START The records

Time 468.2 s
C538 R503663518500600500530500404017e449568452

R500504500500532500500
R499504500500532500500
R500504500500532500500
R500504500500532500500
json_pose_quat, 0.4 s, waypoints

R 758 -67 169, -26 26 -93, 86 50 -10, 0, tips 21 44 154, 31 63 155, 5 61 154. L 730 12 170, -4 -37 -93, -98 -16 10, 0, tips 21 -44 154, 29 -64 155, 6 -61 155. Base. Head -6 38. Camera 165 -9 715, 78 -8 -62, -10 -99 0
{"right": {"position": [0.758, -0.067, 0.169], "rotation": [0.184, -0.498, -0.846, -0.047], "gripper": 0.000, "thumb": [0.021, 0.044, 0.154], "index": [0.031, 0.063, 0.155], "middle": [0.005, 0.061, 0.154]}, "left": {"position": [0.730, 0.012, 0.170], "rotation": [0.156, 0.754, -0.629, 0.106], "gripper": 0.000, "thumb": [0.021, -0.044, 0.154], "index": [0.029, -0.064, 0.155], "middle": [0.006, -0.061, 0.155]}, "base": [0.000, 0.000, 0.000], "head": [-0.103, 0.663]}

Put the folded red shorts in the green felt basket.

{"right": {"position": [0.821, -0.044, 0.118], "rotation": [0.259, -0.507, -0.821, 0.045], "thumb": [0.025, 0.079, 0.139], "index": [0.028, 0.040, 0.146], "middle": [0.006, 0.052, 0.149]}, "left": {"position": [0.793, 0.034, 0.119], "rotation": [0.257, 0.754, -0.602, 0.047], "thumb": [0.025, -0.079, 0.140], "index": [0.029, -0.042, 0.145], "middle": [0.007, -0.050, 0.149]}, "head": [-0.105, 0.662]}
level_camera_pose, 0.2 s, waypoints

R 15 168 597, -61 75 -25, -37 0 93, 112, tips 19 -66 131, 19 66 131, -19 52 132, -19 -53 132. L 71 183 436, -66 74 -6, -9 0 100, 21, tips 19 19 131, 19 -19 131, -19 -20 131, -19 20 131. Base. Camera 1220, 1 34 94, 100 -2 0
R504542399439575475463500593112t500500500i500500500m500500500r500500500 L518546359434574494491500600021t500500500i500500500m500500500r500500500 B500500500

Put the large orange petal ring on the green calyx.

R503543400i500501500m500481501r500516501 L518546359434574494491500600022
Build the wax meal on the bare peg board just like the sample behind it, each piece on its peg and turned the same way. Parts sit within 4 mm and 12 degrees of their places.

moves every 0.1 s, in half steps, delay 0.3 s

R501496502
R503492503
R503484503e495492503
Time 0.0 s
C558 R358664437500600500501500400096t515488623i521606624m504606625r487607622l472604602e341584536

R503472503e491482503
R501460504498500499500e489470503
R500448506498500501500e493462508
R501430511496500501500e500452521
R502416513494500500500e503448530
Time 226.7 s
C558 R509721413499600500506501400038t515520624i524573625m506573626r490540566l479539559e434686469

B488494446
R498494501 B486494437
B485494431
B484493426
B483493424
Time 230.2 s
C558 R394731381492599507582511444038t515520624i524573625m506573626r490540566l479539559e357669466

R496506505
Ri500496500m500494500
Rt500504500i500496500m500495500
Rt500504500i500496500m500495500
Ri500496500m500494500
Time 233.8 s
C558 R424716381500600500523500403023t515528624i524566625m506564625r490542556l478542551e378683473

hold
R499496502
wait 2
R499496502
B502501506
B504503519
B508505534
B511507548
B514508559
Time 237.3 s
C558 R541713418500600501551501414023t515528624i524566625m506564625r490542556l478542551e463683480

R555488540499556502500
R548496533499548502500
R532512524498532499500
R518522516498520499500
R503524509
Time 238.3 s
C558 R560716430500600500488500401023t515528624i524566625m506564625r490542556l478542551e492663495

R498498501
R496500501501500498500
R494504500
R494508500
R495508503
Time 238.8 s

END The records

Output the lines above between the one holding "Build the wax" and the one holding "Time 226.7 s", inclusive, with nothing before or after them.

Build the wax meal on the bare peg board just like the sample behind it, each piece on its peg and turned the same way. Parts sit within 4 mm and 12 degrees of their places.

moves every 0.1 s, in half steps, delay 0.3 s

R501496502
R503492503
R503484503e495492503
Time 0.0 s
C558 R358664437500600500501500400096t515488623i521606624m504606625r487607622l472604602e341584536

R503472503e491482503
R501460504498500499500e489470503
R500448506498500501500e493462508
R501430511496500501500e500452521
R502416513494500500500e503448530
Time 226.7 s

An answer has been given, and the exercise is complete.